Investors pile into safe havens ahead of the weekend
By Arnaud Masset
Investors are switching to risk-off mode, fleeing into safe haven assets. Gold reversed early-week losses, rising more than 2% since Tuesday. Demand for treasury bonds soared. 10-year German Bund yields dipped to 0.40%, while the 2-year slid to -0.71%. So did demand for higher yielding currencies such as the Aussie and the Kiwi. AUD/USD rose 0.45% while NZD/USD was up 0.50%. The Japanese yen was up 0.40%.

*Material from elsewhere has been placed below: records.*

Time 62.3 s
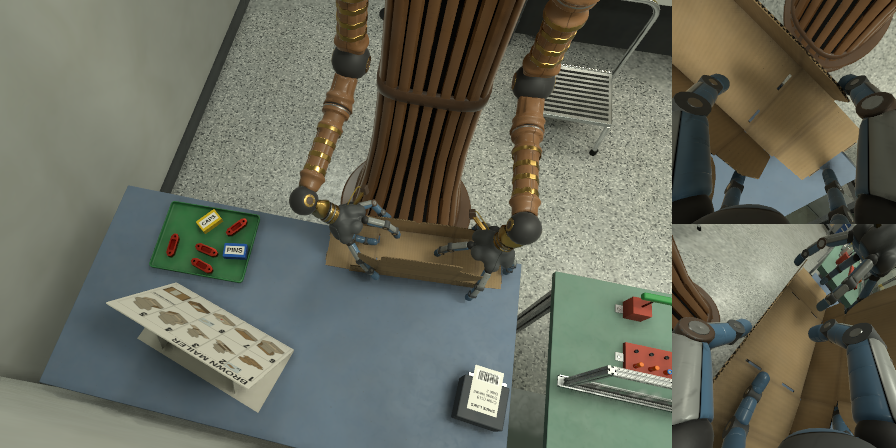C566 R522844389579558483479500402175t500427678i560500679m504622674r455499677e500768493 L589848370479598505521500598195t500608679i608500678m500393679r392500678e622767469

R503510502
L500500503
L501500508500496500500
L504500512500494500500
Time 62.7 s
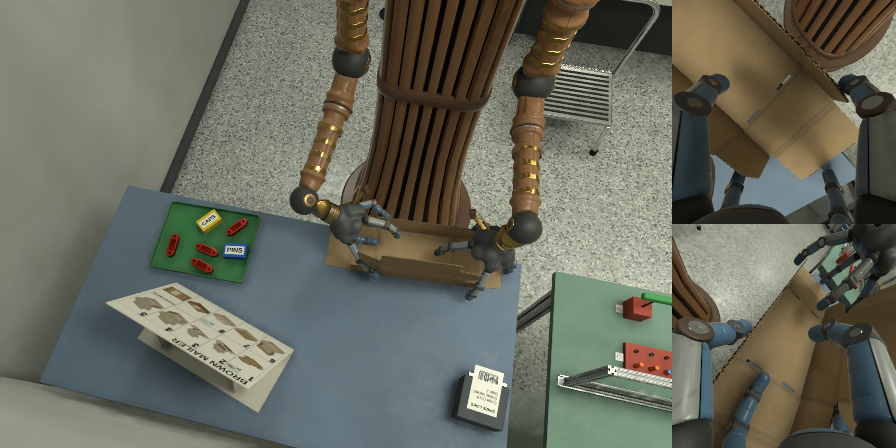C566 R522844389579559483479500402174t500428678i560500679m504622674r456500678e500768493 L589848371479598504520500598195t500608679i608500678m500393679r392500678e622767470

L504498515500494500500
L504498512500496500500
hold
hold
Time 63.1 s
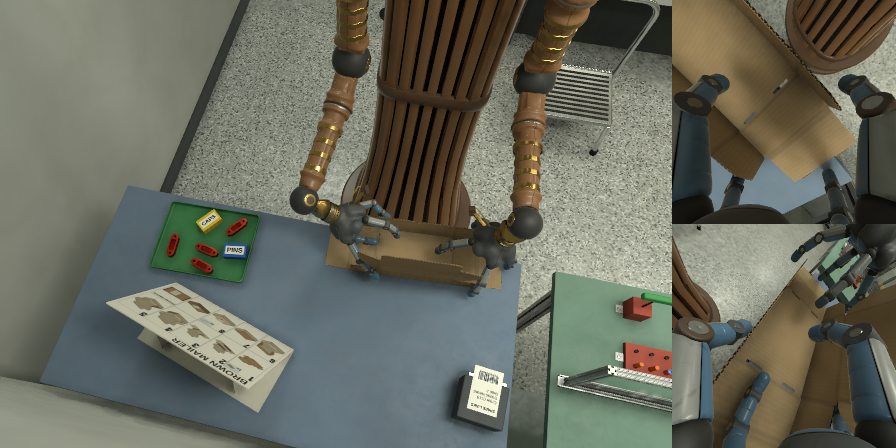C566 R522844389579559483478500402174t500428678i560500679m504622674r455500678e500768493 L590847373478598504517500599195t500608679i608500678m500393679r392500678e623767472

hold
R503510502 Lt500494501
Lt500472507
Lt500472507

Financial markets are ending the week on their back feet, as US political turmoil continues. Wall Street suffered its worst sell-off since May: the Dow Jones Industrial Average fell 1.2%, the S&P 500 declined 1.5% and the tech-heavy Nasdaq tumbled 1.9%. After an ISIS terror attack in Barcelona, the sell-off spread to European stocks on Friday, with the Eurostoxx 50 receding 0.90%, the DAX sliding 0.75% and the CAC 40 off by 1%.

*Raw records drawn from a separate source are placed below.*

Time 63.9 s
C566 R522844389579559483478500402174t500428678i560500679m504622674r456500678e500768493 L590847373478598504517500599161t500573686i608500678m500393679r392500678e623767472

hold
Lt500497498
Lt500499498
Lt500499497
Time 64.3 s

Investors are always reluctant to hold risky position over the week-end. This is understandable, because Trump’s political turmoil might well cause the markets to overreact on Monday, should the chaos worsen over Saturday and Sunday.
Japanese yen to keep on strengthening
By Yann Quelenn
Over the past month, the JPY has risen in value from 114 to 109 per USD, and we expect this trend to continue. Although there may be some countermoves in the short term, the yen is clearly on a bull run.

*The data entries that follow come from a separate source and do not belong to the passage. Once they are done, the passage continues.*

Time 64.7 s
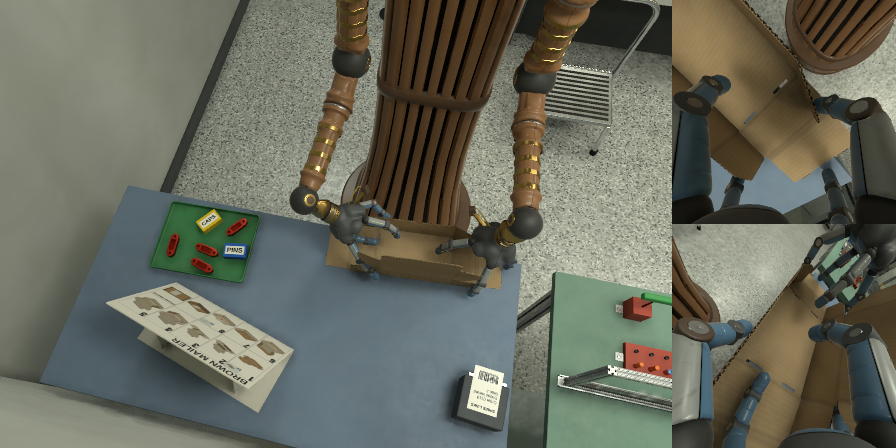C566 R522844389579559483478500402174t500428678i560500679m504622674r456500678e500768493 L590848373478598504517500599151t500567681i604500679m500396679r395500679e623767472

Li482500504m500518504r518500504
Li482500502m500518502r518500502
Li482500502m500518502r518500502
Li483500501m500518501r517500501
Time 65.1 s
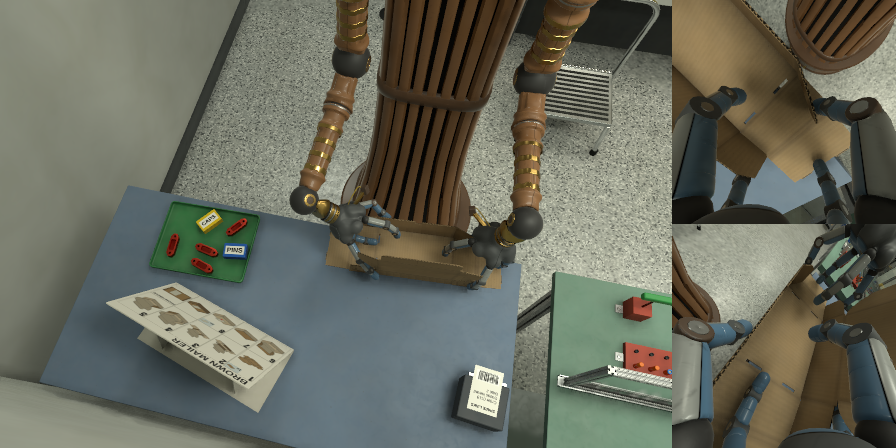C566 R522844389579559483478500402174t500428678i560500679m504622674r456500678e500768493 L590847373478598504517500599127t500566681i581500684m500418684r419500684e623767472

Japan’s vicious circle of low inflation and low growth is set to continue. Government bond yields are in steady decline. The 10-year benchmark bond, now at its lowest rate since October 2016, is headed back towards zero. Demand for inflation-linked bonds is weak: markets are expecting low inflation over the next decade!
The Bank of Japan has downgraded its inflation forecasts for fiscal years 2017/18 and 2018/19. Inflating the currency is proving very difficult, and the BoJ will struggle to contain the yen against other currencies, especially against the USD – if President Trump fails to deliver his promised reforms.